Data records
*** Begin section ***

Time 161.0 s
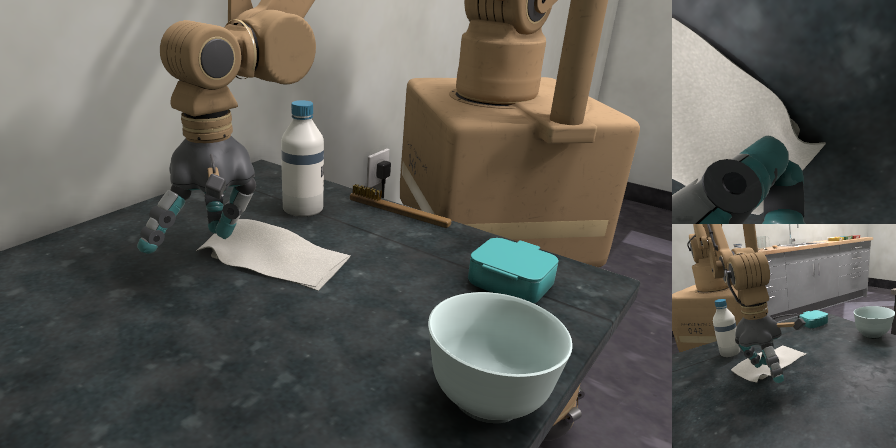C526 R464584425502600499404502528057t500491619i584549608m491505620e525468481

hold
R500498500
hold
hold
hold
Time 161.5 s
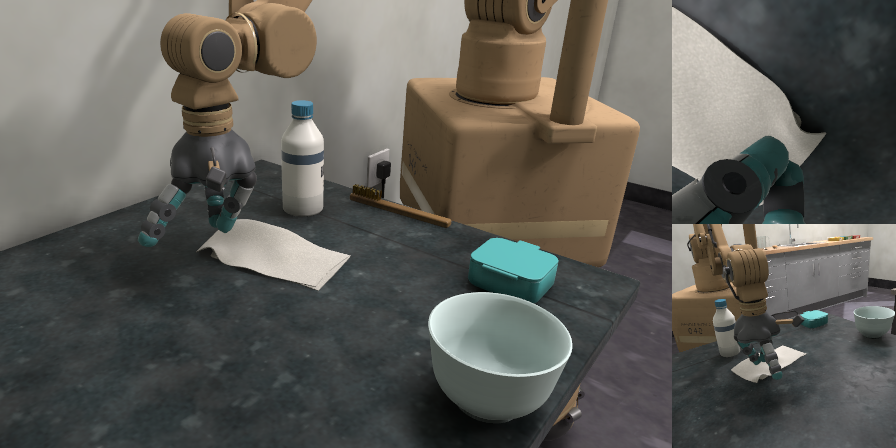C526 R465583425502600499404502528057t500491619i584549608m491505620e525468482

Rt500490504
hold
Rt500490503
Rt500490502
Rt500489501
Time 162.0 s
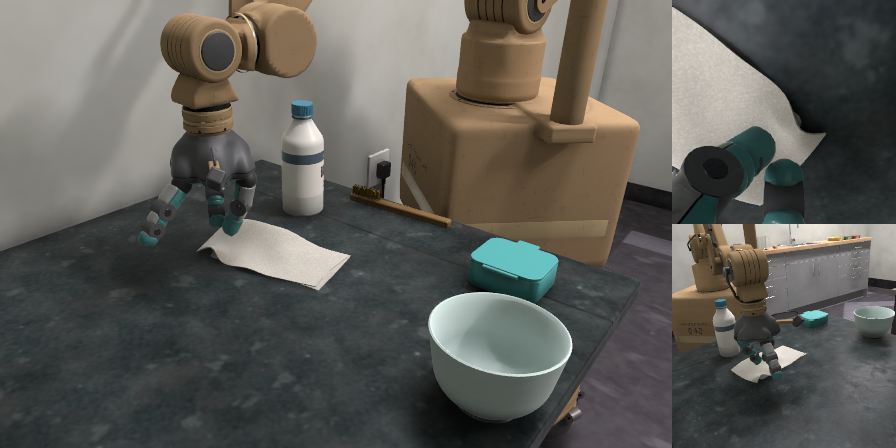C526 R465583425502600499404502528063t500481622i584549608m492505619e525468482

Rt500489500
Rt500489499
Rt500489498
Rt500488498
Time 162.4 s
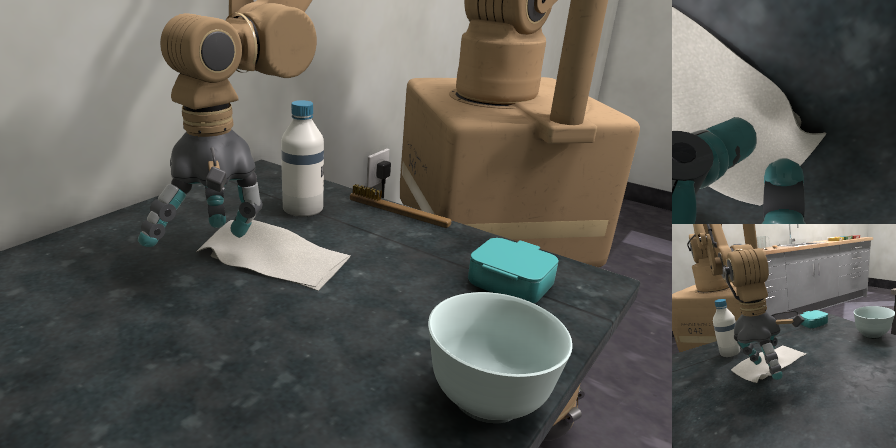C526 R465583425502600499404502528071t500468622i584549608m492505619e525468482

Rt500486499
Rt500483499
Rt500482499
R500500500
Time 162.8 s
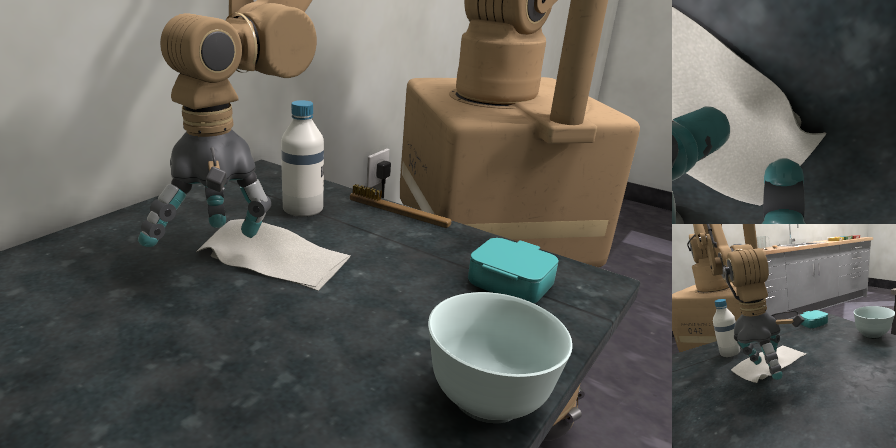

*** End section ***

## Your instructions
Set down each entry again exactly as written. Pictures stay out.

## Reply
Time 161.0 s
C526 R464584425502600499404502528057t500491619i584549608m491505620e525468481

hold
R500498500
hold
hold
hold
Time 161.5 s
C526 R465583425502600499404502528057t500491619i584549608m491505620e525468482

Rt500490504
hold
Rt500490503
Rt500490502
Rt500489501
Time 162.0 s
C526 R465583425502600499404502528063t500481622i584549608m492505619e525468482

Rt500489500
Rt500489499
Rt500489498
Rt500488498
Time 162.4 s
C526 R465583425502600499404502528071t500468622i584549608m492505619e525468482

Rt500486499
Rt500483499
Rt500482499
R500500500
Time 162.8 s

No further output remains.